We have already almost over 700 million pounds in Brexit preparations, and today I am setting aside over the next two years, another 3 billion pounds, and I stand ready to allocate further sums if and when needed.

‘Revive the dream of home ownership’

Phillip Hammond announced that the government would abolish stamp duty for over 80 per cent of first-time buyers, in a somewhat surprising move that was described as the ‘rabbit out of the hat’ moment of his speech.

But while Hammond’s words might have struck a cord with young people – The chancellor said he wants to ‘revive the dream of home ownership’ – the actual facts may feel less helpful.

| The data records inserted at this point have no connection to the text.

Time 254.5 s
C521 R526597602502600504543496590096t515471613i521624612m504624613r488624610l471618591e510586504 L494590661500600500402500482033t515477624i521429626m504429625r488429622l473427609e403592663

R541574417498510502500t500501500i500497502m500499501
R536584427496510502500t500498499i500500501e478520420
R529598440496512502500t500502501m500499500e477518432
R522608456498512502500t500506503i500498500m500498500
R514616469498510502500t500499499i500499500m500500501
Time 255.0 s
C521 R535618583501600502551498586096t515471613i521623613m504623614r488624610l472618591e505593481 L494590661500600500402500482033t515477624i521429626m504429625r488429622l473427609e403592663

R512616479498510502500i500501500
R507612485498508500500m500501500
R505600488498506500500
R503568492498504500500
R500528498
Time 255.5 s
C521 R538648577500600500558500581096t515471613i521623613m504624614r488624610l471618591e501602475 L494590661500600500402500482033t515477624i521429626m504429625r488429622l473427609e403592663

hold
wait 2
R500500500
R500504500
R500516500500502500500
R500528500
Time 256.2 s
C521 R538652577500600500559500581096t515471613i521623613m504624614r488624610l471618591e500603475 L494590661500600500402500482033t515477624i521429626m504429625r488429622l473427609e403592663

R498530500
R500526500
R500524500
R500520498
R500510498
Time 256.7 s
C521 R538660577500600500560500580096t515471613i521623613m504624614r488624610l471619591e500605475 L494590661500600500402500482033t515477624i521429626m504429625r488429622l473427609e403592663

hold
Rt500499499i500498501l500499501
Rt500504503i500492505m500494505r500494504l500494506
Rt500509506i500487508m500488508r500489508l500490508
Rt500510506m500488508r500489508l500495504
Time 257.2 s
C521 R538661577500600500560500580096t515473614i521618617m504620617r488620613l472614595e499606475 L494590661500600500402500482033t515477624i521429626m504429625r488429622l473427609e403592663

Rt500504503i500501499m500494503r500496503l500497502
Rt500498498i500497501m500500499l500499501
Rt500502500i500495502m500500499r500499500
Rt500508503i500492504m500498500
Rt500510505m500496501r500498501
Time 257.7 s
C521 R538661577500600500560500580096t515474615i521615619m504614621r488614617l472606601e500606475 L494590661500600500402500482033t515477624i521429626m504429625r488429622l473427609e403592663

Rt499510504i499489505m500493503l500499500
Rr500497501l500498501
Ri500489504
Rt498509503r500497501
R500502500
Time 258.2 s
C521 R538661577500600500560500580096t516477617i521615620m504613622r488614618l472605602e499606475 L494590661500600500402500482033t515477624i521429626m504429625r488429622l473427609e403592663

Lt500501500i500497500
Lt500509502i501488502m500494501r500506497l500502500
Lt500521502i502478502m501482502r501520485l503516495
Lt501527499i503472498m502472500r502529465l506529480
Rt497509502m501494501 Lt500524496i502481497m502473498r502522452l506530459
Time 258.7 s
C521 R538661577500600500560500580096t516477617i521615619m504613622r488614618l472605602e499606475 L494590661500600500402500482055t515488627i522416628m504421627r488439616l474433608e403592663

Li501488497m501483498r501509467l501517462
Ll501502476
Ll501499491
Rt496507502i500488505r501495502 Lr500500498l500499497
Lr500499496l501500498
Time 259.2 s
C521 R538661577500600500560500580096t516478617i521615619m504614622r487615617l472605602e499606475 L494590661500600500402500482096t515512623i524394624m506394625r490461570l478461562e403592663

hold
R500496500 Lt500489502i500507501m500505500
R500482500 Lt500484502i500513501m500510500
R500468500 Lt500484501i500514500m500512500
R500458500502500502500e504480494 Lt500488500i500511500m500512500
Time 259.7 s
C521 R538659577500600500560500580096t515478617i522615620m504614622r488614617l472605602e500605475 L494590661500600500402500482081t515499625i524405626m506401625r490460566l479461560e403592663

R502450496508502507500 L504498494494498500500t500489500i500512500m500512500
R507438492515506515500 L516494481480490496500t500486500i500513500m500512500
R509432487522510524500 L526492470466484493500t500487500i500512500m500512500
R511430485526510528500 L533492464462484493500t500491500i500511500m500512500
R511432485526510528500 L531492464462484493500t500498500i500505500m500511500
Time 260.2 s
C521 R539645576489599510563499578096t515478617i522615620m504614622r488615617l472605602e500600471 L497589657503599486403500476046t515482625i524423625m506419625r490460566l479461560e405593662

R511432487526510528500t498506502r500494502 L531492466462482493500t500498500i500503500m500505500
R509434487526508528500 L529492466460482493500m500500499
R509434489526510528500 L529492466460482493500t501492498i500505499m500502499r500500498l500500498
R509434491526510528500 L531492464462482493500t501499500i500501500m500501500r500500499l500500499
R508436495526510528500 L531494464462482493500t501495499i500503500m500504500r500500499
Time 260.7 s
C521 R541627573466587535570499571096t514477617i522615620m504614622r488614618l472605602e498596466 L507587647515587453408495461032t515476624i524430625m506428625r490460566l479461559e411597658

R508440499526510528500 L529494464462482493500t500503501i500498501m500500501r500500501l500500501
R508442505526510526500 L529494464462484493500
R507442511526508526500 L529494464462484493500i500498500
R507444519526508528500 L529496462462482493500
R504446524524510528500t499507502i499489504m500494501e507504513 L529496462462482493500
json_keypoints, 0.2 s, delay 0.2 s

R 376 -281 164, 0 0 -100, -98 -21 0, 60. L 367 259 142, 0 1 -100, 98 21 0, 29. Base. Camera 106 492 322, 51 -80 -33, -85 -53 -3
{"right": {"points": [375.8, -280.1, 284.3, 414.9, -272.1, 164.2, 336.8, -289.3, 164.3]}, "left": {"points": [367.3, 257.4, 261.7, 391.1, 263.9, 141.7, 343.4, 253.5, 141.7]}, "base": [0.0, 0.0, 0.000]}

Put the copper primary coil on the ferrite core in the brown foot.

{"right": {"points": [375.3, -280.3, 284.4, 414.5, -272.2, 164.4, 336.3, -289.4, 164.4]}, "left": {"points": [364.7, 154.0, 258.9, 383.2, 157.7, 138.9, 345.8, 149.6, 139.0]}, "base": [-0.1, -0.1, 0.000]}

While the cut in stamp duty will be welcomed by those who are currently in, or close to being in, a position to enter the housing market, it makes little difference for those who are aspiring to do so in the next few years, for whom house prices aren’t going to get any lower, and earning and saving money isn’t likely to get any easier.

Northern Ireland will get an extra £540m

Northern Ireland will get an extra £540m to spend on infrastructure over the next four years as a result of the Budget; however day-to-day will be reduced in real terms, as although it will be increased by £120m, this is a reduction when inflation is taken into account.

Usually, spending in Northern Ireland is mainly determined by the Barnett Formula, which means that if spending rises or falls on public services in England, it will do so accordingly, and by a proportionate amount, in NI. However this is currently complicated somewhat by the lack of a devolved government in Stormont.

New in this budget was the announcement of a consultation on a city deal for Belfast, which would allow the city to have powers to create economic and business growth, and also decide how public money should be spent. Allow this was welcomed for Belfast, many are frustrated that other parts of Northern Ireland are not treated similarly.

‘Tackling excessive alcohol consumption by the most vulnerable people’

The budget brought mainly good news for alcohol connoisseurs, with wine, whisky and beer getting no more expensive; but the chancellor did pledge to taxes from 2019 on  ‘cheap, high strength, low quality’ alcohol, such as white ciders.

Not all cider is being targeted, primarily because of the role cider makers play in rural communities, but the chancellor said the move on higher percentage cider was to tackle ‘excessive consumption by the most vulnerable people’.

His decision reflects the stance from the charity Alcohol Concern, which dubbed white cider ‘heroin’ for alcoholics, and the public health groups report that white cider’s high strength and cheap cost means it appeals to homeless people and the young.

Freeze on fuel prices

One of the most noticeable and accessible benefits of the budgets for most people will be the freeze on fuel prices, which will be welcomed by drivers across the UK.

However, as Martin Lewis, the popular money saving expert says ‘the entire budget itself is five hundred pages, and it’s probably going to be this weekend before we actually know what was in it and how it’s going to impact people in the future.’

Just as the way Phillip Hammond’s speech was arguably more concentrated on ideological vision than factual details was to be expected, Labour Leader, Jeremy Corbyn’s reaction to it – he said ‘they call this a budget fit for the future. The reality is, this is a government no longer fit for office.’ – was just as predictable. There respective comments were exactly what was to be expected from politicians in their shoes, but just as we’ll have to wait for all the facts and implications of the budget to emerge, we’ll have to wait a whole lot longer before we know which, if either, of them was right.